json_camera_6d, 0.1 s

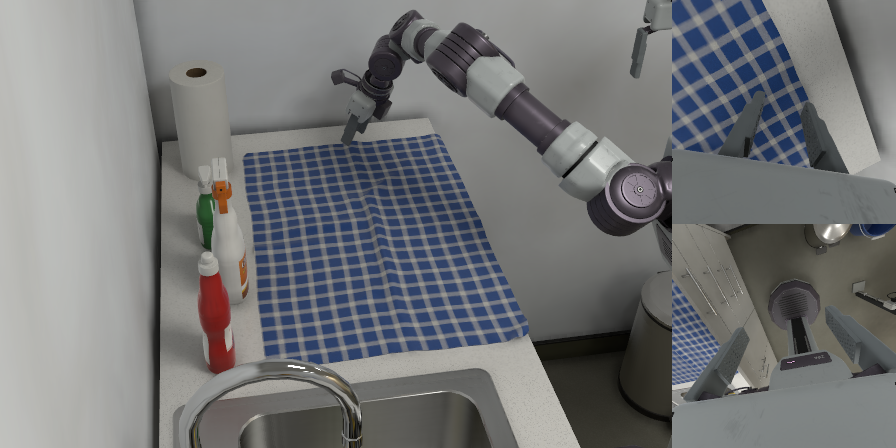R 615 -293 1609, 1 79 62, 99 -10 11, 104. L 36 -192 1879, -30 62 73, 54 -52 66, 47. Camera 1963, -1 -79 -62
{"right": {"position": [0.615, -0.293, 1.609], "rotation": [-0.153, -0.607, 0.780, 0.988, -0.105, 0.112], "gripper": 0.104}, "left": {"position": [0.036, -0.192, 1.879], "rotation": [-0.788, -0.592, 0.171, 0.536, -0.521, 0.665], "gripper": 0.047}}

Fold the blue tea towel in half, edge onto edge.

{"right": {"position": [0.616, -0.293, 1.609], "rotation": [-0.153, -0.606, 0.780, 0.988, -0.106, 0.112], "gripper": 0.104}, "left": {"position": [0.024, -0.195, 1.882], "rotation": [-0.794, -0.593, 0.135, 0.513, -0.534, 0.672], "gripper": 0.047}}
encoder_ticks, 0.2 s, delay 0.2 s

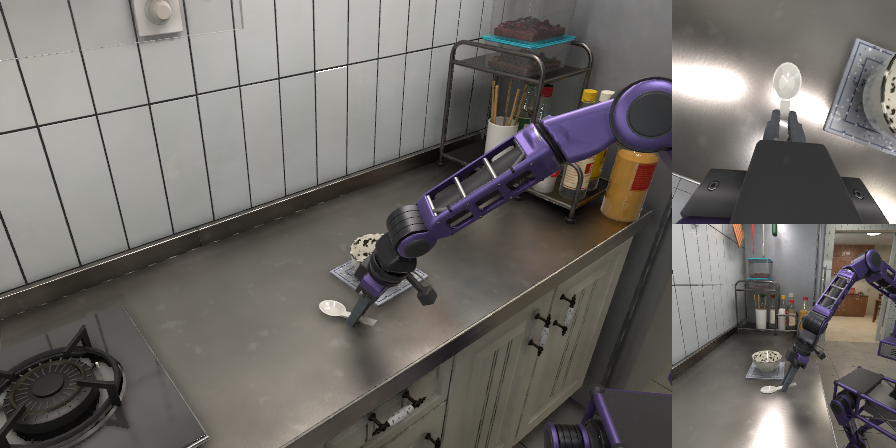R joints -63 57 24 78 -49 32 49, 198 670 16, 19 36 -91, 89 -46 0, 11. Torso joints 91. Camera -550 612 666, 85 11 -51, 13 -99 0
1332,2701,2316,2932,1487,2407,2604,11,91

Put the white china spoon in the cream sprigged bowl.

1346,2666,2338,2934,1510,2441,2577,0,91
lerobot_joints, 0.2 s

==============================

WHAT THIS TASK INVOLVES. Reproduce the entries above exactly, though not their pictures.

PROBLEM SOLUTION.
json_camera_6d, 0.1 s

R 615 -293 1609, 1 79 62, 99 -10 11, 104. L 36 -192 1879, -30 62 73, 54 -52 66, 47. Camera 1963, -1 -79 -62
{"right": {"position": [0.615, -0.293, 1.609], "rotation": [-0.153, -0.607, 0.780, 0.988, -0.105, 0.112], "gripper": 0.104}, "left": {"position": [0.036, -0.192, 1.879], "rotation": [-0.788, -0.592, 0.171, 0.536, -0.521, 0.665], "gripper": 0.047}}

Fold the blue tea towel in half, edge onto edge.

{"right": {"position": [0.616, -0.293, 1.609], "rotation": [-0.153, -0.606, 0.780, 0.988, -0.106, 0.112], "gripper": 0.104}, "left": {"position": [0.024, -0.195, 1.882], "rotation": [-0.794, -0.593, 0.135, 0.513, -0.534, 0.672], "gripper": 0.047}}
encoder_ticks, 0.2 s, delay 0.2 s

R joints -63 57 24 78 -49 32 49, 198 670 16, 19 36 -91, 89 -46 0, 11. Torso joints 91. Camera -550 612 666, 85 11 -51, 13 -99 0
1332,2701,2316,2932,1487,2407,2604,11,91

Put the white china spoon in the cream sprigged bowl.

1346,2666,2338,2934,1510,2441,2577,0,91
lerobot_joints, 0.2 s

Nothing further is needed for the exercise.